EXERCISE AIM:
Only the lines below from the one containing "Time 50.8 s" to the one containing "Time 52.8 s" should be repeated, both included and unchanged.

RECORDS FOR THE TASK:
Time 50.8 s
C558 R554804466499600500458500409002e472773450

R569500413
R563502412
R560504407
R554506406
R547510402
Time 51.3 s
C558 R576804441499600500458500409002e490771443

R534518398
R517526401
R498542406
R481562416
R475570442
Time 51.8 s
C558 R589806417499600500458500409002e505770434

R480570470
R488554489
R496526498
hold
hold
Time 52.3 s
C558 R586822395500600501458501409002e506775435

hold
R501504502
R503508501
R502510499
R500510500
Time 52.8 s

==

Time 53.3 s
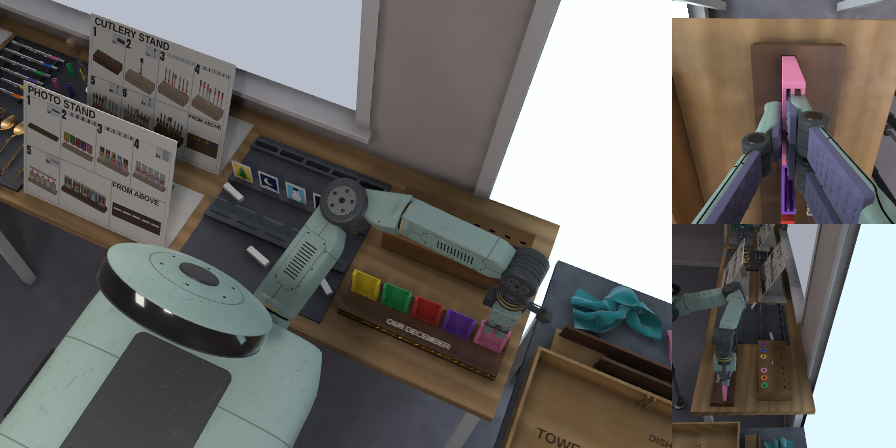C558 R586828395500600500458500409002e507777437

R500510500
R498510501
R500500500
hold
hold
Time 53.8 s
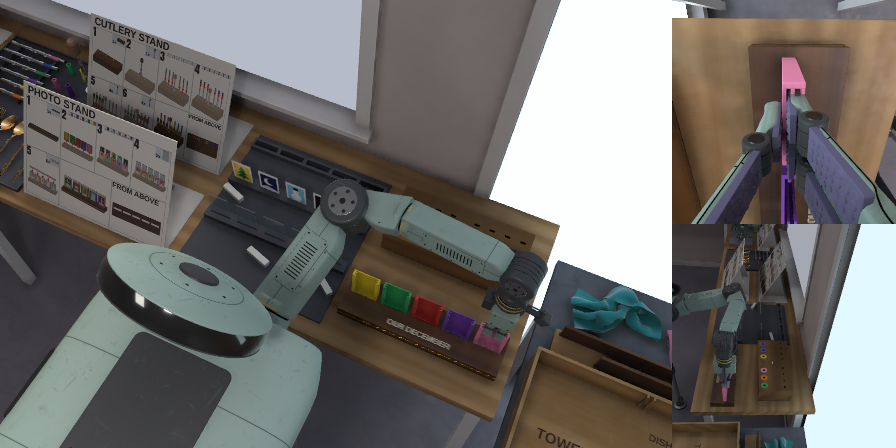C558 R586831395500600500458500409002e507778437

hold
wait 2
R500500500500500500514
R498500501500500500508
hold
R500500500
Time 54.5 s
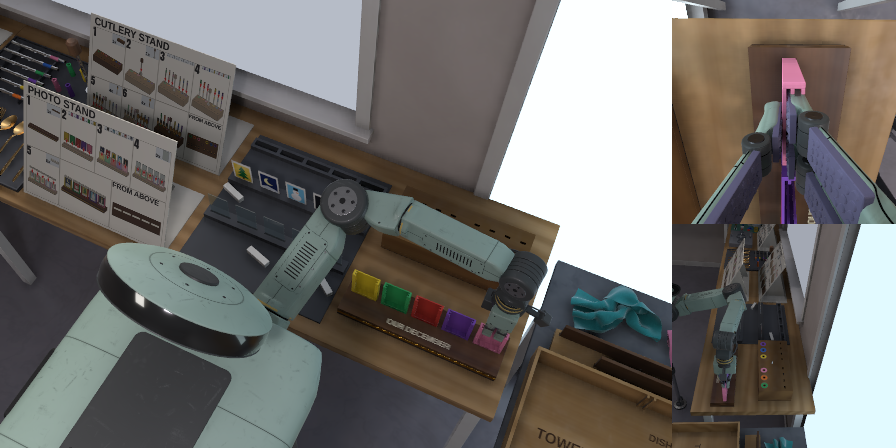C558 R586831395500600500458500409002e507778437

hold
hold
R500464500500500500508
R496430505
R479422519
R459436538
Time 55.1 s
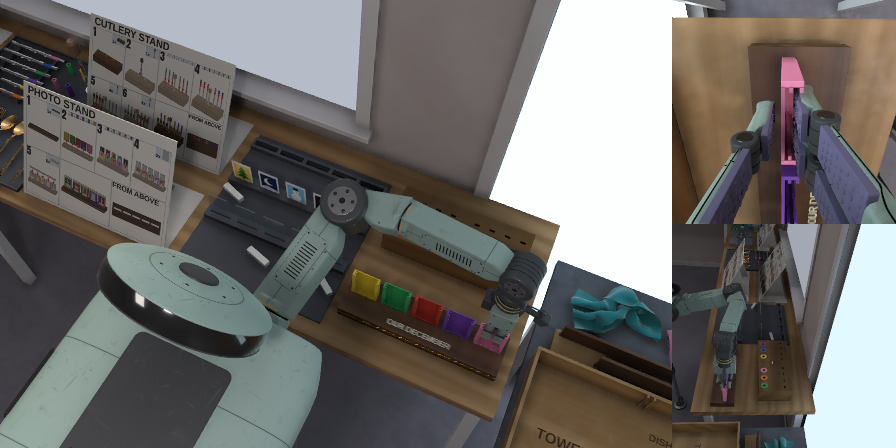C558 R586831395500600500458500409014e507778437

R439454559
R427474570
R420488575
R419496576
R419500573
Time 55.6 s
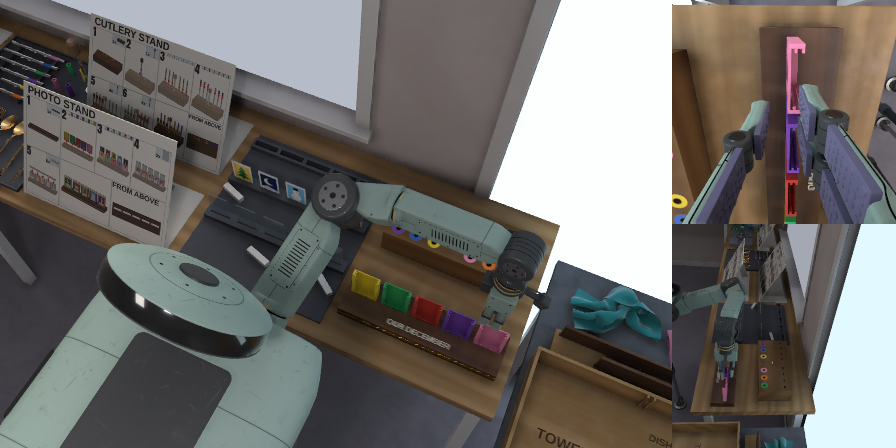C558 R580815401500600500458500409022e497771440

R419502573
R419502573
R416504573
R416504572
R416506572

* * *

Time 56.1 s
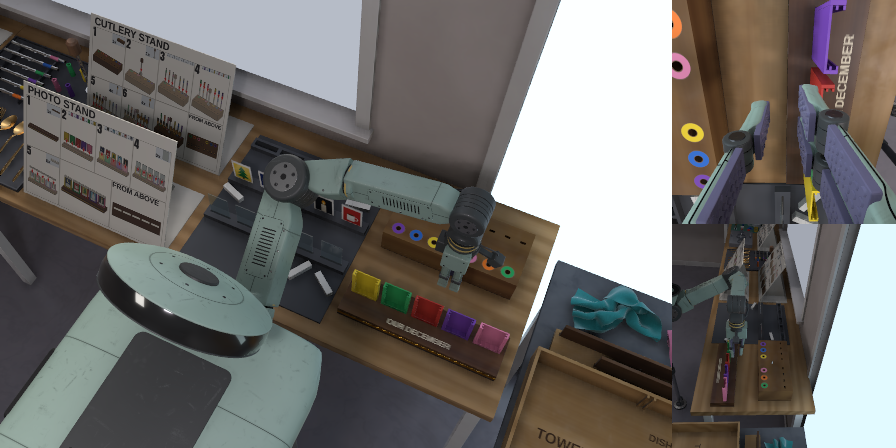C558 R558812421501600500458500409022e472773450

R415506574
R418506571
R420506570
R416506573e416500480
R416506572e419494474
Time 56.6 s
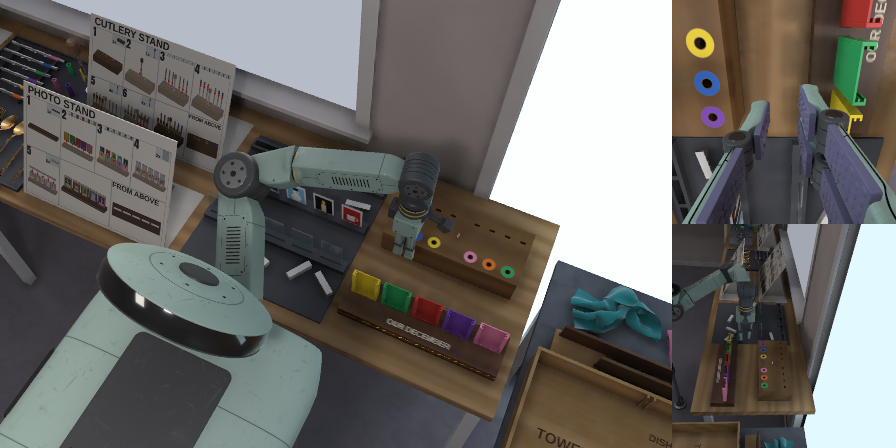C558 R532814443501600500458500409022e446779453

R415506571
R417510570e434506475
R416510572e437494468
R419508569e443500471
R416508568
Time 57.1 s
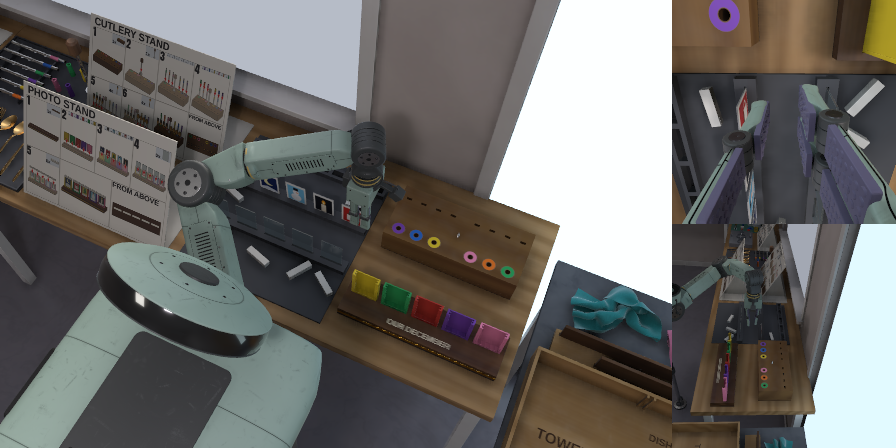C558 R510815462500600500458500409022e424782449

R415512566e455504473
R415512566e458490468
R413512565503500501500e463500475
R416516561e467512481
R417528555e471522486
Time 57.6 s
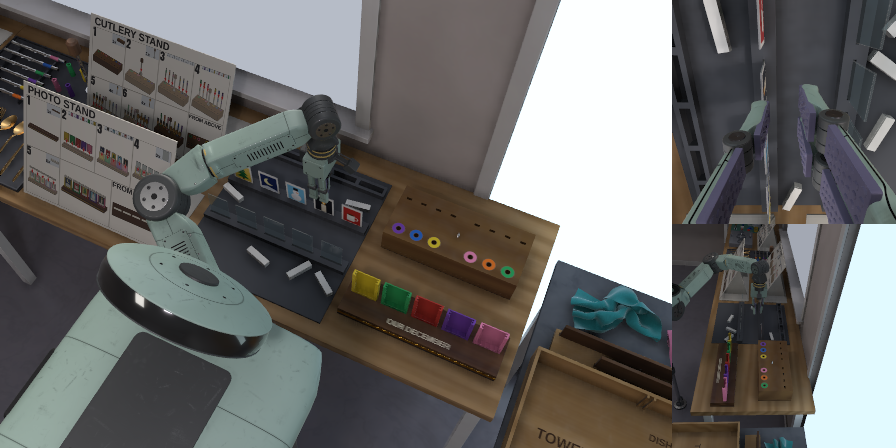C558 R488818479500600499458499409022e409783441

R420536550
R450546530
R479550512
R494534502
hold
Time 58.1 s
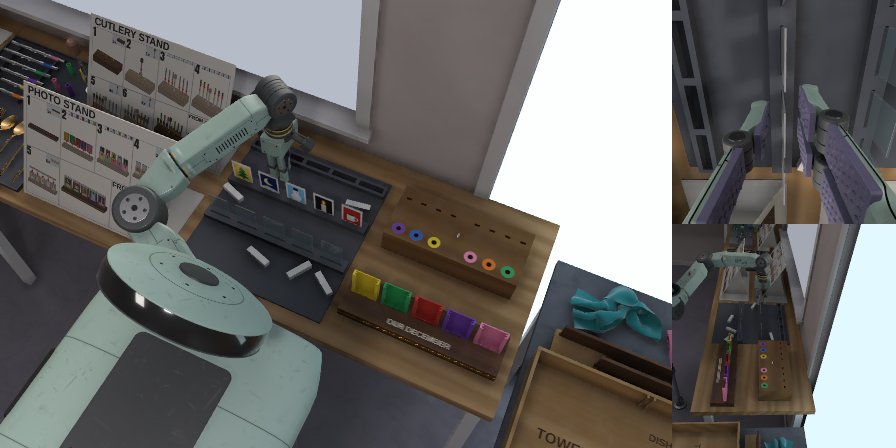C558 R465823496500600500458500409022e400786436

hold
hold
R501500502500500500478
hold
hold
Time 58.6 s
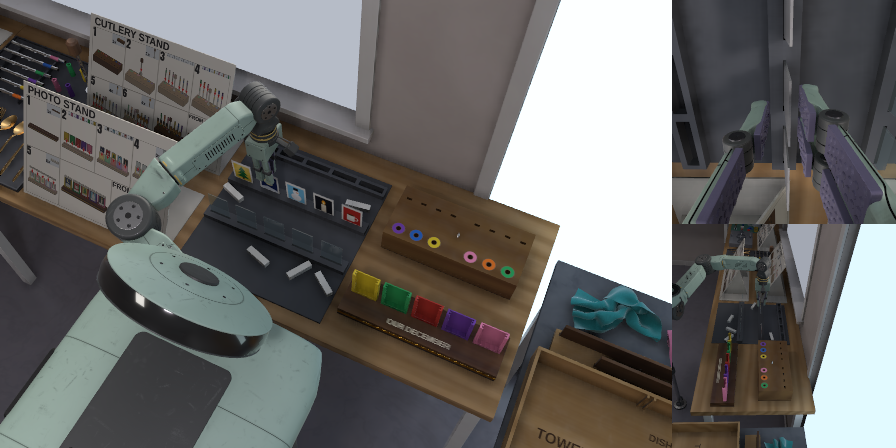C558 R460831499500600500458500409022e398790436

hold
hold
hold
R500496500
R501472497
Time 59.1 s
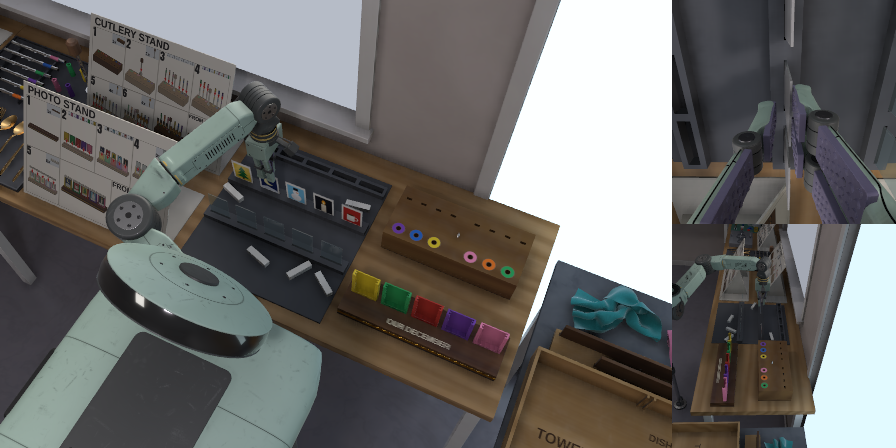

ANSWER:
Time 50.8 s
C558 R554804466499600500458500409002e472773450

R569500413
R563502412
R560504407
R554506406
R547510402
Time 51.3 s
C558 R576804441499600500458500409002e490771443

R534518398
R517526401
R498542406
R481562416
R475570442
Time 51.8 s
C558 R589806417499600500458500409002e505770434

R480570470
R488554489
R496526498
hold
hold
Time 52.3 s
C558 R586822395500600501458501409002e506775435

hold
R501504502
R503508501
R502510499
R500510500
Time 52.8 s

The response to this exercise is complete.